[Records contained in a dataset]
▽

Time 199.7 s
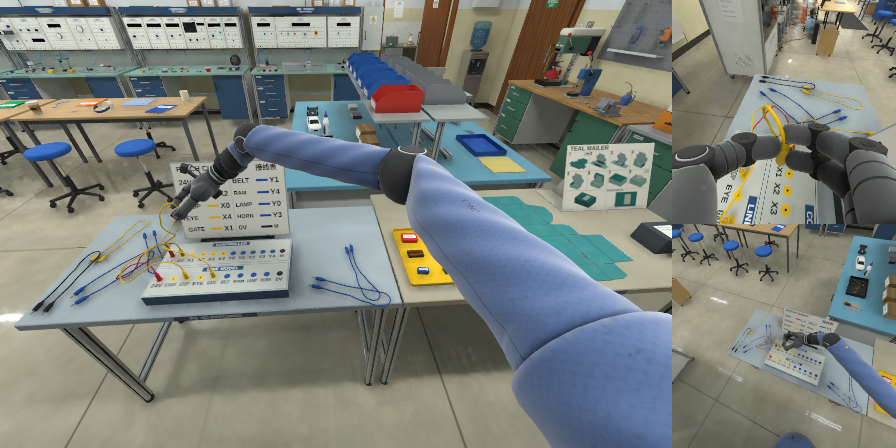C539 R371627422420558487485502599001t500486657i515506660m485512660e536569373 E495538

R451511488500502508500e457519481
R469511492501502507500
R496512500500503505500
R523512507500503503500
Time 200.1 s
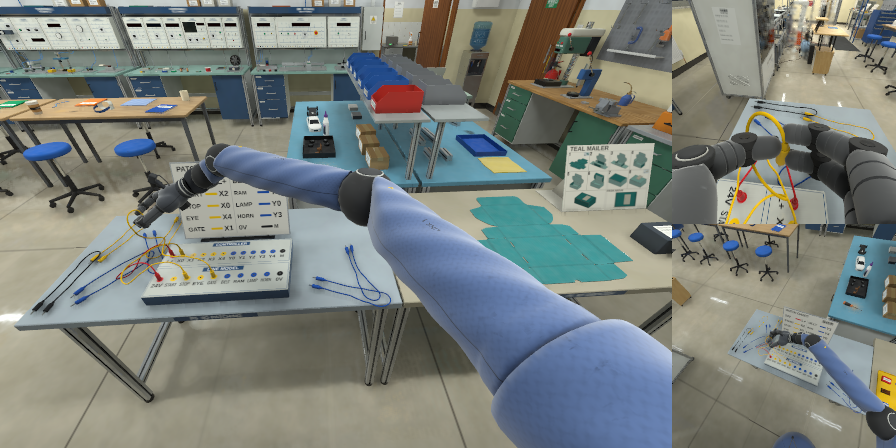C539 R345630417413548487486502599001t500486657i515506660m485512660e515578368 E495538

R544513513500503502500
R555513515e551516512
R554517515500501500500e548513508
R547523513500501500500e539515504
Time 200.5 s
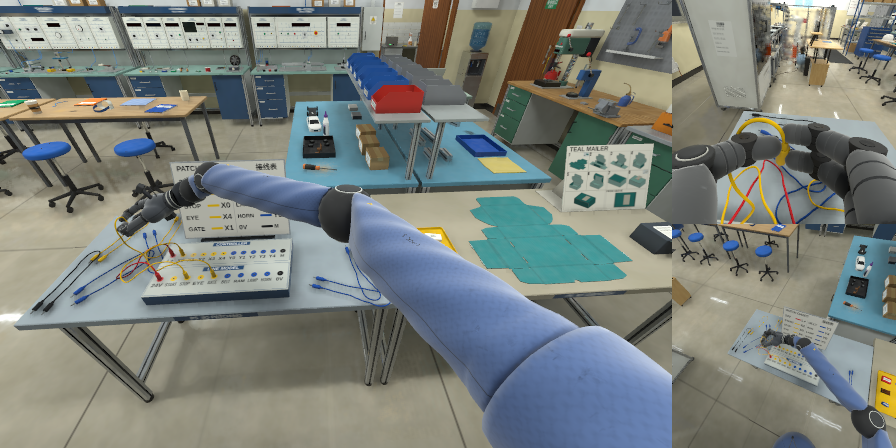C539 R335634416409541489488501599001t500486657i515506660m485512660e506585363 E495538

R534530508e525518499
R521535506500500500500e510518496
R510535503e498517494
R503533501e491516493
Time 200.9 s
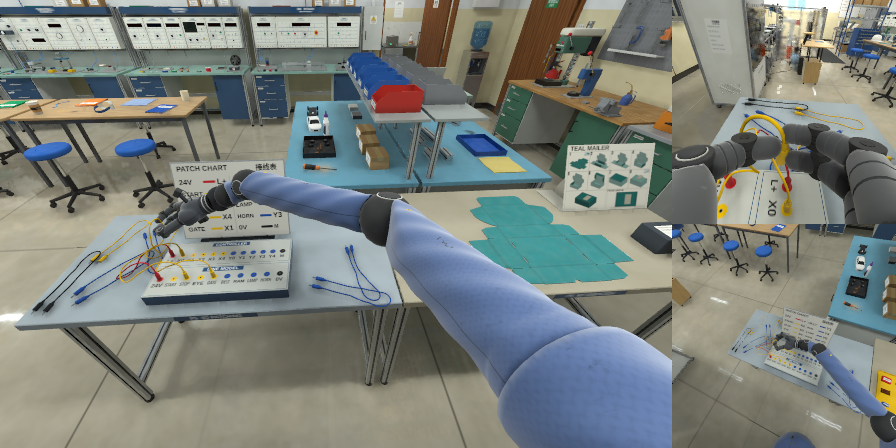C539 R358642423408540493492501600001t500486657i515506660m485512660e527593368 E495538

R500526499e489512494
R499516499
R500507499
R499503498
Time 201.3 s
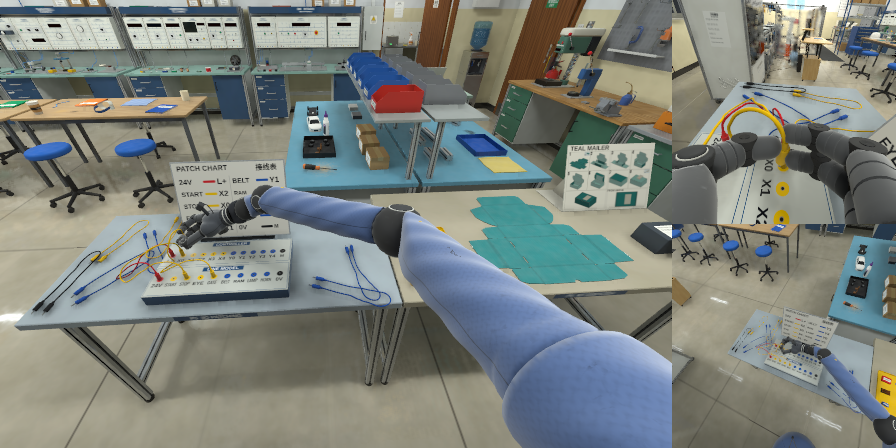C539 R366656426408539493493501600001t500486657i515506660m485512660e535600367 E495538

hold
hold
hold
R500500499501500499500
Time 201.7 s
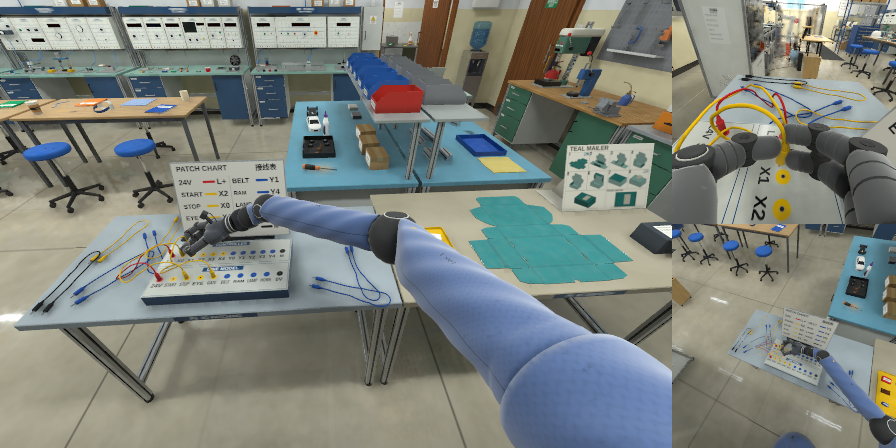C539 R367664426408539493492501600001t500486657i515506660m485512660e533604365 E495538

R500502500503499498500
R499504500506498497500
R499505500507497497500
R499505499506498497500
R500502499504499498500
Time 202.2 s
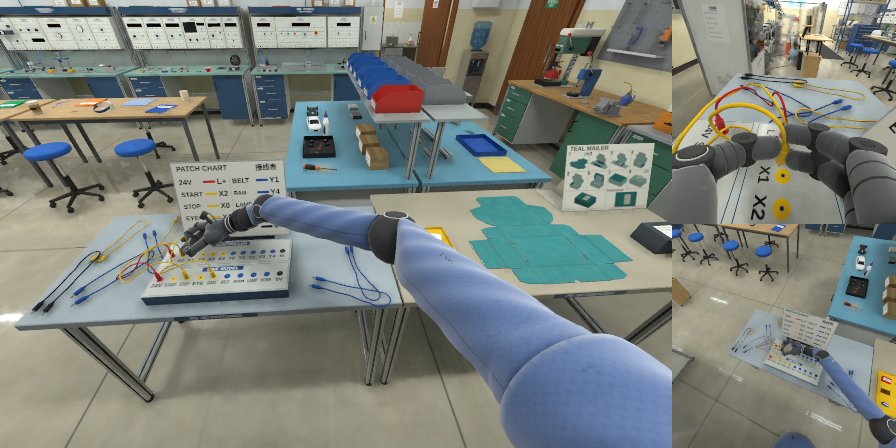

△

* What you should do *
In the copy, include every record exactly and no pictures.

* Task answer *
Time 199.7 s
C539 R371627422420558487485502599001t500486657i515506660m485512660e536569373 E495538

R451511488500502508500e457519481
R469511492501502507500
R496512500500503505500
R523512507500503503500
Time 200.1 s
C539 R345630417413548487486502599001t500486657i515506660m485512660e515578368 E495538

R544513513500503502500
R555513515e551516512
R554517515500501500500e548513508
R547523513500501500500e539515504
Time 200.5 s
C539 R335634416409541489488501599001t500486657i515506660m485512660e506585363 E495538

R534530508e525518499
R521535506500500500500e510518496
R510535503e498517494
R503533501e491516493
Time 200.9 s
C539 R358642423408540493492501600001t500486657i515506660m485512660e527593368 E495538

R500526499e489512494
R499516499
R500507499
R499503498
Time 201.3 s
C539 R366656426408539493493501600001t500486657i515506660m485512660e535600367 E495538

hold
hold
hold
R500500499501500499500
Time 201.7 s
C539 R367664426408539493492501600001t500486657i515506660m485512660e533604365 E495538

R500502500503499498500
R499504500506498497500
R499505500507497497500
R499505499506498497500
R500502499504499498500
Time 202.2 s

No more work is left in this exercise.